Thanks, I added this to mm.git's mm-nonmm-unstable branch for some
linux-next exposure.  I have a note that [3/9] may be updated in
response to Nicolas's comment.

Re: [PATCH v4 next 0/9] Implement mul_u64_u64_div_u64_roundup()

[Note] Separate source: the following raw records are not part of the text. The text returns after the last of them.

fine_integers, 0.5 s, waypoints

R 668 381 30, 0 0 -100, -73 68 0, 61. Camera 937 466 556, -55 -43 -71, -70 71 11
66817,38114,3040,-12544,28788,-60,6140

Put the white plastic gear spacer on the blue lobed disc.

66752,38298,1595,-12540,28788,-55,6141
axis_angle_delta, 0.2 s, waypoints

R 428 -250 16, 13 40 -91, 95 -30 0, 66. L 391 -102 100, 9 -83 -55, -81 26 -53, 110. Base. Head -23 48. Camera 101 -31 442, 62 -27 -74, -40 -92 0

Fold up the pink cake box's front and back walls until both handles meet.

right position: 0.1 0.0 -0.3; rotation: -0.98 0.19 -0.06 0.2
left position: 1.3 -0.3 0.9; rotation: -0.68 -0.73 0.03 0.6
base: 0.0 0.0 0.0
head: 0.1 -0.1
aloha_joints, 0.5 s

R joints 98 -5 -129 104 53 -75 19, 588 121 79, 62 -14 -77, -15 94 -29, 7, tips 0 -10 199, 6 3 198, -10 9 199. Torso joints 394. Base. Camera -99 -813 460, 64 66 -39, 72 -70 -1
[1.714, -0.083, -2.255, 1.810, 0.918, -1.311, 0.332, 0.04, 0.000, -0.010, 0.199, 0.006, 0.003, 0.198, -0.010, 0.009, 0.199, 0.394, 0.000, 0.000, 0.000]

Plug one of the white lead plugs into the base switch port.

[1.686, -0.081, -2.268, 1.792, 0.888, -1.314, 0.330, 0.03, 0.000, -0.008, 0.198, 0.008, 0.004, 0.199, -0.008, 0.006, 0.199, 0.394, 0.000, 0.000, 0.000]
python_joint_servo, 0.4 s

Posted by Nicolas Pitre 3 months ago

On Thu, 30 Oct 2025, Andrew Morton wrote:

> Thanks, I added this to mm.git's mm-nonmm-unstable branch for some
> linux-next exposure.  I have a note that [3/9] may be updated in
> response to Nicolas's comment.

This is the change I'd like to see:

----- >8
FRom: Nicolas Pitre <npitre@baylibre.com>
Subject: lib: mul_u64_u64_div_u64(): optimize quick path for small numbers

If the 128-bit product is small enough (n_hi == 0) we should branch to
div64_u64() right away. This saves one test for this quick path which is
more prevalent than divide-by-0 cases and div64_u64() can deal with the
(theoretically undefined behavior) zero divisor just fine too. The cost 
remains the same for regular cases.

Signed-off-by: Nicolas Pitre <npitre@baylibre.com>
---
diff --git a/lib/math/div64.c b/lib/math/div64.c
index 4e4e962261c3..d1e92ea24fce 100644
--- a/lib/math/div64.c
+++ b/lib/math/div64.c
@@ -247,6 +247,9 @@ u64 mul_u64_add_u64_div_u64(u64 a, u64 b, u64 c, u64 d)
 
 	n_hi = mul_u64_u64_add_u64(&n_lo, a, b, c);
 
+	if (!n_hi)
+		return div64_u64(n_lo, d);
+
 	if (unlikely(n_hi >= d)) {
 		/* trigger runtime exception if divisor is zero */
 		if (d == 0) {
@@ -259,9 +262,6 @@ u64 mul_u64_add_u64_div_u64(u64 a, u64 b, u64 c, u64 d)
 		return ~0ULL;
 	}
 
-	if (!n_hi)
-		return div64_u64(n_lo, d);
-
 	/* Left align the divisor, shifting the dividend to match */
 	d_z_hi = __builtin_clzll(d);
 	if (d_z_hi) {